Araştırma verilerine göre göçmenler son 4-5 yılda daha çok girişimci olmuşlar. Toplumun baskısı, bürokratik işlemler, dil engeli sermaye girişimleri etkiliyor. Çoğu kendi imkânlarıyla işletmelerini kurmuşlar. Yüzde 59.8’i kendi ülkelerinden getirdikleri parayla işletme açmışlar. Türkiye’de kazandığı parayla işletme kuranların oranı yüzde 26. Arkadaş ve çevre desteği yüzde 14.2. Ortak amaçları “Türkiye’de daha iyi bir yaşam kurma arzusu”. Yüzde 72’si mevcut işini burada da sürdüren işletmeler kurmuş. Geleceklerini artık burada görüyorlar. Yüzde 52’si hizmet sektöründe, yüzde 34.4’ü ticaret ve pazarlama sektöründe faaliyet gösteriyor. İşletmeler market, bakkal, hazır gıda satıcılığı, restoran, pastane, kuaför gibi sıralanıyor. Araştırmanın ilginç bir noktası da bu girişimlerin yüzde 10.7’si uluslararası pazara hitap ediyor. Hem geldikleri hem civar ülkelere ihracat yapıyorlar. İşletmelerin cinsiyet açısından bakıldığında ise sahiplerinin yüzde 29’u kadın olduğu görülüyor.

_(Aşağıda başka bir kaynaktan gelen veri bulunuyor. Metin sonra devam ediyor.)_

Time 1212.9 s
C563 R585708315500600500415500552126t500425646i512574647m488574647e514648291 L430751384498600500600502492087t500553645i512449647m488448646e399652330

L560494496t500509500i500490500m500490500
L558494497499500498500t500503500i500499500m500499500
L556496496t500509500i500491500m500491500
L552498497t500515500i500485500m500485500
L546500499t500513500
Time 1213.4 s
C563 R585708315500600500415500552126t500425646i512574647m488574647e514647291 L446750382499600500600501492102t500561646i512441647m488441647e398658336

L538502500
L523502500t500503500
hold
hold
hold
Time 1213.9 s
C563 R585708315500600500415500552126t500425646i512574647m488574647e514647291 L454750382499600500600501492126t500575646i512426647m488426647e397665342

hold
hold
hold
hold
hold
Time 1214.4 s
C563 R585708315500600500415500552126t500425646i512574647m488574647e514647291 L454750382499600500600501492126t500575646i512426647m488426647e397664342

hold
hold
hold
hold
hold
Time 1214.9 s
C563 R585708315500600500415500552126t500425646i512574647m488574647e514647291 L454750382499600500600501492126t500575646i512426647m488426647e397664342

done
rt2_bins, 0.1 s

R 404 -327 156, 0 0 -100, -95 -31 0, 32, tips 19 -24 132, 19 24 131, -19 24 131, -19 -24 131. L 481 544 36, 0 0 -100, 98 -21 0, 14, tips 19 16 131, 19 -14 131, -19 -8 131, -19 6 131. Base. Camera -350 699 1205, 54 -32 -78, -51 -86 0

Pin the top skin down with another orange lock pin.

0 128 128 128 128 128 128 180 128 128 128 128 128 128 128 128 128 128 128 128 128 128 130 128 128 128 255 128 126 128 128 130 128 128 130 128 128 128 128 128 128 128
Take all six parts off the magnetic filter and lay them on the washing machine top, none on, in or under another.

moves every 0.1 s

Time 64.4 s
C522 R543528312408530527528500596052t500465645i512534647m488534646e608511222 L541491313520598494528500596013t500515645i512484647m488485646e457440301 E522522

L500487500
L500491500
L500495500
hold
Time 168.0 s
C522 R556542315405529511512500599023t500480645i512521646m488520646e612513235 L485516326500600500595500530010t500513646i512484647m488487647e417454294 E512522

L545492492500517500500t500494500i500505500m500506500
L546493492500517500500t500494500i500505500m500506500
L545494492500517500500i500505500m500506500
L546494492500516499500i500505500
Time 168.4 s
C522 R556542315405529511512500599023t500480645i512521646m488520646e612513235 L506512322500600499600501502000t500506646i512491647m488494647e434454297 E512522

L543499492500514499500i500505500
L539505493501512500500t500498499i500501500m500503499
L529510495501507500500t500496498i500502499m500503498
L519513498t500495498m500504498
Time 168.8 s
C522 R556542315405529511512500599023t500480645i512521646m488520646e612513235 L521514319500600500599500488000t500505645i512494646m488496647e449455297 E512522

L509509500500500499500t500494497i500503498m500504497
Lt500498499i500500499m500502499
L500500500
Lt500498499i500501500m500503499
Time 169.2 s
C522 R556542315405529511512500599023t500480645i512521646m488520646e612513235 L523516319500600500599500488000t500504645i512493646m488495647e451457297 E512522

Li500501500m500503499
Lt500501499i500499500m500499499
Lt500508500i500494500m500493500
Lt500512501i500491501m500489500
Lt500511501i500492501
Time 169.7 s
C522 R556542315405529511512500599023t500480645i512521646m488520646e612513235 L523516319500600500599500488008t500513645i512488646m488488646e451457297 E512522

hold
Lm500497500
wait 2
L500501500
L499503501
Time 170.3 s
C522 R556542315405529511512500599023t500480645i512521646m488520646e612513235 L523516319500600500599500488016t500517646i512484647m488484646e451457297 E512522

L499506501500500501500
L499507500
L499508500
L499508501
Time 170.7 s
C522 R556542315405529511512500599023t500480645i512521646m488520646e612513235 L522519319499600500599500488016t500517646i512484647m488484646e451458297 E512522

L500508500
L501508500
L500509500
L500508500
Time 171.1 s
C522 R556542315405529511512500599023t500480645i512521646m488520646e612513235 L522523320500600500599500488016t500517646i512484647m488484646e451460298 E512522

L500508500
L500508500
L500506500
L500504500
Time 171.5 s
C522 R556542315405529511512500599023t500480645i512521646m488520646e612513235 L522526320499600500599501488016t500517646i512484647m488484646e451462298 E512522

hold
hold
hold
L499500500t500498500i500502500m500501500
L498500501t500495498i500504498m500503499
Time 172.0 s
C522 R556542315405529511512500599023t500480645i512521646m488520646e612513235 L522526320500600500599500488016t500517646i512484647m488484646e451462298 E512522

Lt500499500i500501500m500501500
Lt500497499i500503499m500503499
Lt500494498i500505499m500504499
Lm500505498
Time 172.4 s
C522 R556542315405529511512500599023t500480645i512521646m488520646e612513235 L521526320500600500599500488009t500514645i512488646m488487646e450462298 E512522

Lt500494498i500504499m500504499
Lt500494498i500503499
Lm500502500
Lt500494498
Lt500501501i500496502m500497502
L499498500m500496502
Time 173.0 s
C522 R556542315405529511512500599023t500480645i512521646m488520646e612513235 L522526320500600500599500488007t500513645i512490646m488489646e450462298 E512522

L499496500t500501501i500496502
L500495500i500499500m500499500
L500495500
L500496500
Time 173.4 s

Araştırmaya göre, toplumun 3’te biri bu işletmelere olumsuz bakıyor. Göçmen girişimcilerin yüzde 27’si Türkiye’de karşılaştığı en büyük zorluk olarak ayrımcılık ve dışlanmayı söylüyor.

Göçmen girişimcilerin başka ülkelerle ticaret yapma kapasiteleri çok daha fazla olabilir. Bu kapasitenin değerlendirilmesi, onların bilgi ve becerilerinin geliştirilmesi, göçmen girişimcilerin iktisadi etkinliğini çeşitlendirmeye katkı sağlayacaktır. Göçmenlerin topluma uyumunda öncelikli politikalar arasında girişimciliği desteklemek mutlaka yer almalı. Türkiye’de yaşayan göçmenlere ekonominin penceresinden bakan bu araştırma mültecilerin sorun odağı ya da yardım konularıyla konuşulmasının ötesinde başka bir pencereyi önümüze açıyor. Araştırma ekibine gönülden teşekkürler.